I recently wrote a post on Fannie Mae's buy and bail policy, so I thought it appropriate to address FHA's guidance on the issue.
This guidance is designed to assure the homebuyer can make payments on the full debt service (PITI) for both mortgages when vacating a property and purchasing a new one.
Rental income for the vacated property can not be considered except under two conditions:
•1. Relocations: the homeowner is relocating with a new employer or is being transferred with a current employer. This must be to an area that is not within a reasonable and locally recognized commuting distance.
•2. There is sufficient equity in the vacating residence. The equity position must be 25% or greater.
Required documentation when utilizing the relocation exception:
•· A fully executed lease agreement
•· The lease term must be no less than 12 months from the date of closing for the new residence
•· Evidence that the security deposit and/or first months rent has been paid
Required documentation when using the sufficient equity position:
•· The original purchase price of the vacated property
•· An appraisal that is not less than six months old
If the homebuyer has already been renting the property for at least three months before the date of the application the buy and bail requirements do not apply. In other words they had previously vacated the property and have been renting it for more than three months.
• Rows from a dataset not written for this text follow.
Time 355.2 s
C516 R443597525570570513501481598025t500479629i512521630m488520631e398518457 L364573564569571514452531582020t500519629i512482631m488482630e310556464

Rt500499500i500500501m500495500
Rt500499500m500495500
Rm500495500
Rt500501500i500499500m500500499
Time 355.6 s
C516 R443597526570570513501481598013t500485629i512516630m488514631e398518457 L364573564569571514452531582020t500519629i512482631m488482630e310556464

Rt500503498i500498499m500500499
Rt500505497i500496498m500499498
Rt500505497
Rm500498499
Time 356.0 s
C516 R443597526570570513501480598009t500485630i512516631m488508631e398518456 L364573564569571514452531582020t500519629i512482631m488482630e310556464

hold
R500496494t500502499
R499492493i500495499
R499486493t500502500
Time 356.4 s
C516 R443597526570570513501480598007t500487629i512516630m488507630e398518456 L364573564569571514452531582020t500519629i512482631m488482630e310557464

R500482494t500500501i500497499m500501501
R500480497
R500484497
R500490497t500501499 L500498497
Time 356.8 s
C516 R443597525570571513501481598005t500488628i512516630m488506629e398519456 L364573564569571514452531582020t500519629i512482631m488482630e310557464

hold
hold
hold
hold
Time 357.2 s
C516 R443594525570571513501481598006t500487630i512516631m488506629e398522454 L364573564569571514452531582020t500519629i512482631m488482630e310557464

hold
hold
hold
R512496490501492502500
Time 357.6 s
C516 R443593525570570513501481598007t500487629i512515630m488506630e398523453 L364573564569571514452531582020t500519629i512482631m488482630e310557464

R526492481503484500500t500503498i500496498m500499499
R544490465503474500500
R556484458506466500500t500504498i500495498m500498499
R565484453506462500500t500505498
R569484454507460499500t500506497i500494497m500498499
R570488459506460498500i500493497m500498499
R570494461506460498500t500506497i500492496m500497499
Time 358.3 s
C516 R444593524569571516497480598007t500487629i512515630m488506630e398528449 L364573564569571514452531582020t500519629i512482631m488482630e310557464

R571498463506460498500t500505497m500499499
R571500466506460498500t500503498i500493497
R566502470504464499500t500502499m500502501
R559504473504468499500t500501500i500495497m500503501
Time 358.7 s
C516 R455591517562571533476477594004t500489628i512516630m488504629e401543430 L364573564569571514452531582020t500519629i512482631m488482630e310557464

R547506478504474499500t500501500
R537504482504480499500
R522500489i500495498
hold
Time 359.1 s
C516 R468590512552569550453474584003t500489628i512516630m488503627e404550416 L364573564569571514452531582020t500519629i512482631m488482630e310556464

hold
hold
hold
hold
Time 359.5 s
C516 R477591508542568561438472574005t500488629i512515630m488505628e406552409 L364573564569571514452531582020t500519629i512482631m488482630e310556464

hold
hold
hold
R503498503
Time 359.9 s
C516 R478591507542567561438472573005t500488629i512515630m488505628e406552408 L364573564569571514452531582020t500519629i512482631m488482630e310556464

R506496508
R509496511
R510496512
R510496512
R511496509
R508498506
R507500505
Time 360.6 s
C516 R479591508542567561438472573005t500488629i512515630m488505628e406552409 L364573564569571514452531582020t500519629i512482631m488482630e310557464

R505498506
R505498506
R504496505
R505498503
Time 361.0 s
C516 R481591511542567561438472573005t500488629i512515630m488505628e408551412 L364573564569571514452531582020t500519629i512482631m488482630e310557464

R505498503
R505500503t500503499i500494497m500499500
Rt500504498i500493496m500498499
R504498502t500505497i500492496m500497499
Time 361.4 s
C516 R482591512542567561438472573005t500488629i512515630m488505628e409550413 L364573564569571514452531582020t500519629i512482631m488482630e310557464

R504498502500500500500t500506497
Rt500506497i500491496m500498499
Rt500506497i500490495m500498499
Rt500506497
So you may ask, if my client falls under one of these two exceptions how much of the rental income can be used? In my area; Eastern, NC, Pitt County, Greenville, NC, you can use 85% of the rental income. To check your areas vacancy rate click here.
Note you can only use the rental income to offset the PITI of the vacated residence. As an example if 85% of the rental income is $1,500.00 and the payment is $1,200.00 only $1,200.00 in income can be used for qualifying purposes.
There is no mention of reserves as there is under FNMA's buy and bail statement.
To view the FHA Mortgagee Letter click here.
Working to help you serve more customers, save time and make more money
Jay Williams
www.myhomeloanwithjay.com
Interesting Jay. I have one lender in my area that says they can do the relocation without it being beyond a reasonable commuting area. They need boat loads of documentation on why the new house "makes sense" i.e. moving from a trailer to a house with a big yard, and then even more documentation on the new tenant. I haven't used the lender for this program yet, but he is a reputable direct lender with whom I have done business. Happy THanksgiving.